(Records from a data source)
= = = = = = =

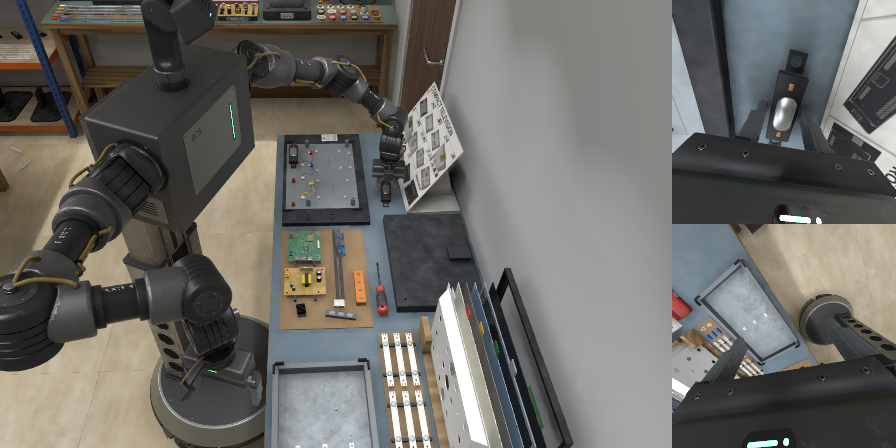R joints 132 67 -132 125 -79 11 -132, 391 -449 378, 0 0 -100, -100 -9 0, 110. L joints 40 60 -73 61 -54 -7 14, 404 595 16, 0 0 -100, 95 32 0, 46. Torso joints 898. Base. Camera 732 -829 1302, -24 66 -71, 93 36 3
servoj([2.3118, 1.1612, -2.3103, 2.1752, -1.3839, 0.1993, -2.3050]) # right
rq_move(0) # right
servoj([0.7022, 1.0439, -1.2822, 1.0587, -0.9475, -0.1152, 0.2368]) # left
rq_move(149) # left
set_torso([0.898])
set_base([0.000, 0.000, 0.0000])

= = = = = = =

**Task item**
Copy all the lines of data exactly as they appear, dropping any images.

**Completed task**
R joints 132 67 -132 125 -79 11 -132, 391 -449 378, 0 0 -100, -100 -9 0, 110. L joints 40 60 -73 61 -54 -7 14, 404 595 16, 0 0 -100, 95 32 0, 46. Torso joints 898. Base. Camera 732 -829 1302, -24 66 -71, 93 36 3
servoj([2.3118, 1.1612, -2.3103, 2.1752, -1.3839, 0.1993, -2.3050]) # right
rq_move(0) # right
servoj([0.7022, 1.0439, -1.2822, 1.0587, -0.9475, -0.1152, 0.2368]) # left
rq_move(149) # left
set_torso([0.898])
set_base([0.000, 0.000, 0.0000])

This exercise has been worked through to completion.